Both of those schools have multimillion-dollar kitchen remodels in the pipeline, largely to accommodate the onrush.

“I’m packed with more than 60 kids per class – the cap is supposed to be 25,” said Giovanni Delrosario, who runs the 5-year-old program at Harbor College. “We have 90 more students on the waiting list. It’s phenomenal; I’ve never seen anything like it. ”

Although the stampede for these classes is no doubt largely the product of an intangible trend – the term “gourmet” is becoming so ubiquitous it can even apply to ketchup – the food entertainment craze is a clear contributor. The popularity of TV cooking shows began heating up in the mid-2000s and reached a boiling point in 2012. (Soon after hitting an all-time high, ratings for the Food Network cooled slightly in the fourth quarter of the year.)

“It’s more glamorous now – we look at chefs like rock stars,” said Julie Valenta Kiritani,who recently finished a program at Le Cordon Bleu College of Culinary Arts in Pasadena.

The problem is, the shine of the kitchens on TV seldom matches the grime of the ones in reality. While the culinary schools churn out a torrent of graduates, the job market into which they are released is far from flashy – or lucrative.

20130413__SGT-L-ONLINEIMAGEEXPORT~p1Job market limits

In 2010, cooks across the nation earned about $20,000 a year on average, according to the U.S. Bureau of Labor Statistics. Food prep workers took home about $19,000 on average. For the kings of the kitchen – chefs and head cooks – yearly pay averaged $40,000, a livable wage, but hardly glamorous. What’s more, the bureau projects that job prospects for chefs and head cooks will contract by 1 percent in the next decade, even as the rest of the economy expands by 14 percent.

“Employment growth will be tempered as many restaurants, in an effort to lower costs, use lower-level cooks to perform the work normally done by chefs and head cooks,” the report concludes. “Workers with a combination of business skills, previous work experience, and creativity will have the best job prospects. ”
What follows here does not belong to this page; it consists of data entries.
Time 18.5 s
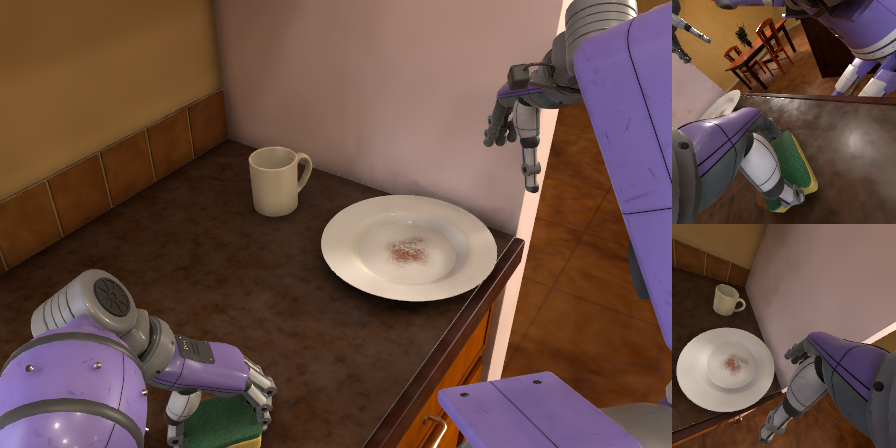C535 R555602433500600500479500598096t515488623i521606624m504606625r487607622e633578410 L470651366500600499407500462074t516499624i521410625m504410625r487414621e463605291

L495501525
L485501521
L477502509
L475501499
Kasmar of Los Angeles Trade Tech conceded that the past couple of years have been an employers’ market.

“They’ve been picking by hand who they want,” he said. “You go work for nothing and they see if they like you. ”

That certainly rings true to employer Ed Kasky, executive director of USC’s University Club that caters to faculty and staff. Kasky recently posted a job online for a sous chef and got 50 applicants.

“I can tell you that 75 percent of the people who applied were severely overqualified to be a sous chef,” he said.

Still, Los Angeles is generally considered one of the foodie capitals of the world, and instructors of the community college programs insist their students are heavily recruited. (None could provide job placement statistics for recent grads, though.)

“When Wolfgang Puck (catering service) wants to do an event for 15,000 people for the Oscars or the Grammys … they actually come and recruit at the school,” Kasmar said.

Delrosario, the instructor at Harbor College, says his graduates have been landing jobs all over the place – and not just in Los Angeles restaurants.

“I can’t crank out enough grads to fulfill all the needs,” he said.

Some of his students have gone to work in the homes of wealthy families on the Palos Verdes Peninsula, for instance.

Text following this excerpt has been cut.